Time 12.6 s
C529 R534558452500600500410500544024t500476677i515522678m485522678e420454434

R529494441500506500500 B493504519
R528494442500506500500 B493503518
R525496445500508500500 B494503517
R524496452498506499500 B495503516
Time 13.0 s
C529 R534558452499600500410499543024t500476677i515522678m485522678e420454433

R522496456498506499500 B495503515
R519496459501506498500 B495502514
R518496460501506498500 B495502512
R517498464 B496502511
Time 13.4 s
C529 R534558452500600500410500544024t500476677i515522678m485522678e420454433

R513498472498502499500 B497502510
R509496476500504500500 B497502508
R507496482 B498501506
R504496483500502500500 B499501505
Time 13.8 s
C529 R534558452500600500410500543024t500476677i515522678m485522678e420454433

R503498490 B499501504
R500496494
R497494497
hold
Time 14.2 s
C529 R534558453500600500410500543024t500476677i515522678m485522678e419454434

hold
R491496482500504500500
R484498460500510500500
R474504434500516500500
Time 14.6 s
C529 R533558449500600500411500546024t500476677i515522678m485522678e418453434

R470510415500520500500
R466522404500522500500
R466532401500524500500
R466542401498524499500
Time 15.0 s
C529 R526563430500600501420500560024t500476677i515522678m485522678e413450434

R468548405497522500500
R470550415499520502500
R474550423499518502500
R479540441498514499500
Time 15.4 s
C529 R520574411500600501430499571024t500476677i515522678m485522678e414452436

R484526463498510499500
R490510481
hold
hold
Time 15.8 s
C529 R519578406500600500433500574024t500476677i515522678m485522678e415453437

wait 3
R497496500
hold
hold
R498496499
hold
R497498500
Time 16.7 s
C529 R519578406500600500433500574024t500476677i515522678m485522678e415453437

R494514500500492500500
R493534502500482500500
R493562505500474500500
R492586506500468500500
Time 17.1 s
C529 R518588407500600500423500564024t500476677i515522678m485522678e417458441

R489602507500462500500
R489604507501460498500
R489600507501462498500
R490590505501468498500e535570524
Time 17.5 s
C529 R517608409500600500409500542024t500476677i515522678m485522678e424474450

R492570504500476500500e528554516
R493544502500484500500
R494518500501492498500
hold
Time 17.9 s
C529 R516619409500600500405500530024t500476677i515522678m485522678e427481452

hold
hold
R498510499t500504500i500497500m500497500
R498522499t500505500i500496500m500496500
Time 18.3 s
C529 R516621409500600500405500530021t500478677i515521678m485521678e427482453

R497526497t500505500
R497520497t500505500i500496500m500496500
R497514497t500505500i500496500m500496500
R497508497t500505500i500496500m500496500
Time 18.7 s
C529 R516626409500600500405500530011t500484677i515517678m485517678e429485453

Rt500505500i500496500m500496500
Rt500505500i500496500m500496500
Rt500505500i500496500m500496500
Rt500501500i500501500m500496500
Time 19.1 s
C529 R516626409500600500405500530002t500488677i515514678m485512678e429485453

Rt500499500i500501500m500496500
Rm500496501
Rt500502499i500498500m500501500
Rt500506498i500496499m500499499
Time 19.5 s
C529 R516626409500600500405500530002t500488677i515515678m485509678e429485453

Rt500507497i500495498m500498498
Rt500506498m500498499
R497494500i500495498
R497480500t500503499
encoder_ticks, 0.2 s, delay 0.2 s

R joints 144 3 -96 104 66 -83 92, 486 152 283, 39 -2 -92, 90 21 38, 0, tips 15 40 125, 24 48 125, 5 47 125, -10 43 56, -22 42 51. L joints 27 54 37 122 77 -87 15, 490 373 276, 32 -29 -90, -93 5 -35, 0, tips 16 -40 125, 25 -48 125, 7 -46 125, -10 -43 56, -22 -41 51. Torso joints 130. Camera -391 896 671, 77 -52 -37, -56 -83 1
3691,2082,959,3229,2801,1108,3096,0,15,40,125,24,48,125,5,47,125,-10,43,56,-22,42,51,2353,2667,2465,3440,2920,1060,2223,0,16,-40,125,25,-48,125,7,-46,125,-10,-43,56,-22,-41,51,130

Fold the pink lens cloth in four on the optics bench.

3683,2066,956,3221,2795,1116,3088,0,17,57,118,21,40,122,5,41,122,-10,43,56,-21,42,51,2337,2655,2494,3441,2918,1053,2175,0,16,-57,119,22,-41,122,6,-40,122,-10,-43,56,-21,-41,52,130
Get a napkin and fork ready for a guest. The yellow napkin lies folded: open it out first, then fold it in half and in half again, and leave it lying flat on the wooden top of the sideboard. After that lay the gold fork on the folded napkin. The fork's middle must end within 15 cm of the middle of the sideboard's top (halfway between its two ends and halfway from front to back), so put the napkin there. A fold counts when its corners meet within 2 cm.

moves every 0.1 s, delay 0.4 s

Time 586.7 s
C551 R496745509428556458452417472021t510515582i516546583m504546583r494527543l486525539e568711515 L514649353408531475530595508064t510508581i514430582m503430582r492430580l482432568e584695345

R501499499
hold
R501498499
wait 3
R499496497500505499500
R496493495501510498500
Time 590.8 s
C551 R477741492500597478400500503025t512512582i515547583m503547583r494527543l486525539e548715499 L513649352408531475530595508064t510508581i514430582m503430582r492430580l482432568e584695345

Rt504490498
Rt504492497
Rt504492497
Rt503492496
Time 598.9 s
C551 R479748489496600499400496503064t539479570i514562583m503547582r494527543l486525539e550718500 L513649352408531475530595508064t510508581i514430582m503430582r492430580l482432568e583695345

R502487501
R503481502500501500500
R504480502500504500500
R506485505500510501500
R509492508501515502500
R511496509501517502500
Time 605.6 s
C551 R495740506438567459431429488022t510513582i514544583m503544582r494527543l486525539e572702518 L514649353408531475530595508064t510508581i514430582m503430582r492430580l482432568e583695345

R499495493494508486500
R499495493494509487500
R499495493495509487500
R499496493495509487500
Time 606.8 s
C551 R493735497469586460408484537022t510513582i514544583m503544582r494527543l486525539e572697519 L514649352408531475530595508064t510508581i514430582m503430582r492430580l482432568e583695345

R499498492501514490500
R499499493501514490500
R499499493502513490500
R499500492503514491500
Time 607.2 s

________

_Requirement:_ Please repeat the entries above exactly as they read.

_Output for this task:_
Time 12.6 s
C529 R534558452500600500410500544024t500476677i515522678m485522678e420454434

R529494441500506500500 B493504519
R528494442500506500500 B493503518
R525496445500508500500 B494503517
R524496452498506499500 B495503516
Time 13.0 s
C529 R534558452499600500410499543024t500476677i515522678m485522678e420454433

R522496456498506499500 B495503515
R519496459501506498500 B495502514
R518496460501506498500 B495502512
R517498464 B496502511
Time 13.4 s
C529 R534558452500600500410500544024t500476677i515522678m485522678e420454433

R513498472498502499500 B497502510
R509496476500504500500 B497502508
R507496482 B498501506
R504496483500502500500 B499501505
Time 13.8 s
C529 R534558452500600500410500543024t500476677i515522678m485522678e420454433

R503498490 B499501504
R500496494
R497494497
hold
Time 14.2 s
C529 R534558453500600500410500543024t500476677i515522678m485522678e419454434

hold
R491496482500504500500
R484498460500510500500
R474504434500516500500
Time 14.6 s
C529 R533558449500600500411500546024t500476677i515522678m485522678e418453434

R470510415500520500500
R466522404500522500500
R466532401500524500500
R466542401498524499500
Time 15.0 s
C529 R526563430500600501420500560024t500476677i515522678m485522678e413450434

R468548405497522500500
R470550415499520502500
R474550423499518502500
R479540441498514499500
Time 15.4 s
C529 R520574411500600501430499571024t500476677i515522678m485522678e414452436

R484526463498510499500
R490510481
hold
hold
Time 15.8 s
C529 R519578406500600500433500574024t500476677i515522678m485522678e415453437

wait 3
R497496500
hold
hold
R498496499
hold
R497498500
Time 16.7 s
C529 R519578406500600500433500574024t500476677i515522678m485522678e415453437

R494514500500492500500
R493534502500482500500
R493562505500474500500
R492586506500468500500
Time 17.1 s
C529 R518588407500600500423500564024t500476677i515522678m485522678e417458441

R489602507500462500500
R489604507501460498500
R489600507501462498500
R490590505501468498500e535570524
Time 17.5 s
C529 R517608409500600500409500542024t500476677i515522678m485522678e424474450

R492570504500476500500e528554516
R493544502500484500500
R494518500501492498500
hold
Time 17.9 s
C529 R516619409500600500405500530024t500476677i515522678m485522678e427481452

hold
hold
R498510499t500504500i500497500m500497500
R498522499t500505500i500496500m500496500
Time 18.3 s
C529 R516621409500600500405500530021t500478677i515521678m485521678e427482453

R497526497t500505500
R497520497t500505500i500496500m500496500
R497514497t500505500i500496500m500496500
R497508497t500505500i500496500m500496500
Time 18.7 s
C529 R516626409500600500405500530011t500484677i515517678m485517678e429485453

Rt500505500i500496500m500496500
Rt500505500i500496500m500496500
Rt500505500i500496500m500496500
Rt500501500i500501500m500496500
Time 19.1 s
C529 R516626409500600500405500530002t500488677i515514678m485512678e429485453

Rt500499500i500501500m500496500
Rm500496501
Rt500502499i500498500m500501500
Rt500506498i500496499m500499499
Time 19.5 s
C529 R516626409500600500405500530002t500488677i515515678m485509678e429485453

Rt500507497i500495498m500498498
Rt500506498m500498499
R497494500i500495498
R497480500t500503499
encoder_ticks, 0.2 s, delay 0.2 s

R joints 144 3 -96 104 66 -83 92, 486 152 283, 39 -2 -92, 90 21 38, 0, tips 15 40 125, 24 48 125, 5 47 125, -10 43 56, -22 42 51. L joints 27 54 37 122 77 -87 15, 490 373 276, 32 -29 -90, -93 5 -35, 0, tips 16 -40 125, 25 -48 125, 7 -46 125, -10 -43 56, -22 -41 51. Torso joints 130. Camera -391 896 671, 77 -52 -37, -56 -83 1
3691,2082,959,3229,2801,1108,3096,0,15,40,125,24,48,125,5,47,125,-10,43,56,-22,42,51,2353,2667,2465,3440,2920,1060,2223,0,16,-40,125,25,-48,125,7,-46,125,-10,-43,56,-22,-41,51,130

Fold the pink lens cloth in four on the optics bench.

3683,2066,956,3221,2795,1116,3088,0,17,57,118,21,40,122,5,41,122,-10,43,56,-21,42,51,2337,2655,2494,3441,2918,1053,2175,0,16,-57,119,22,-41,122,6,-40,122,-10,-43,56,-21,-41,52,130
Get a napkin and fork ready for a guest. The yellow napkin lies folded: open it out first, then fold it in half and in half again, and leave it lying flat on the wooden top of the sideboard. After that lay the gold fork on the folded napkin. The fork's middle must end within 15 cm of the middle of the sideboard's top (halfway between its two ends and halfway from front to back), so put the napkin there. A fold counts when its corners meet within 2 cm.

moves every 0.1 s, delay 0.4 s

Time 586.7 s
C551 R496745509428556458452417472021t510515582i516546583m504546583r494527543l486525539e568711515 L514649353408531475530595508064t510508581i514430582m503430582r492430580l482432568e584695345

R501499499
hold
R501498499
wait 3
R499496497500505499500
R496493495501510498500
Time 590.8 s
C551 R477741492500597478400500503025t512512582i515547583m503547583r494527543l486525539e548715499 L513649352408531475530595508064t510508581i514430582m503430582r492430580l482432568e584695345

Rt504490498
Rt504492497
Rt504492497
Rt503492496
Time 598.9 s
C551 R479748489496600499400496503064t539479570i514562583m503547582r494527543l486525539e550718500 L513649352408531475530595508064t510508581i514430582m503430582r492430580l482432568e583695345

R502487501
R503481502500501500500
R504480502500504500500
R506485505500510501500
R509492508501515502500
R511496509501517502500
Time 605.6 s
C551 R495740506438567459431429488022t510513582i514544583m503544582r494527543l486525539e572702518 L514649353408531475530595508064t510508581i514430582m503430582r492430580l482432568e583695345

R499495493494508486500
R499495493494509487500
R499495493495509487500
R499496493495509487500
Time 606.8 s
C551 R493735497469586460408484537022t510513582i514544583m503544582r494527543l486525539e572697519 L514649352408531475530595508064t510508581i514430582m503430582r492430580l482432568e583695345

R499498492501514490500
R499499493501514490500
R499499493502513490500
R499500492503514491500
Time 607.2 s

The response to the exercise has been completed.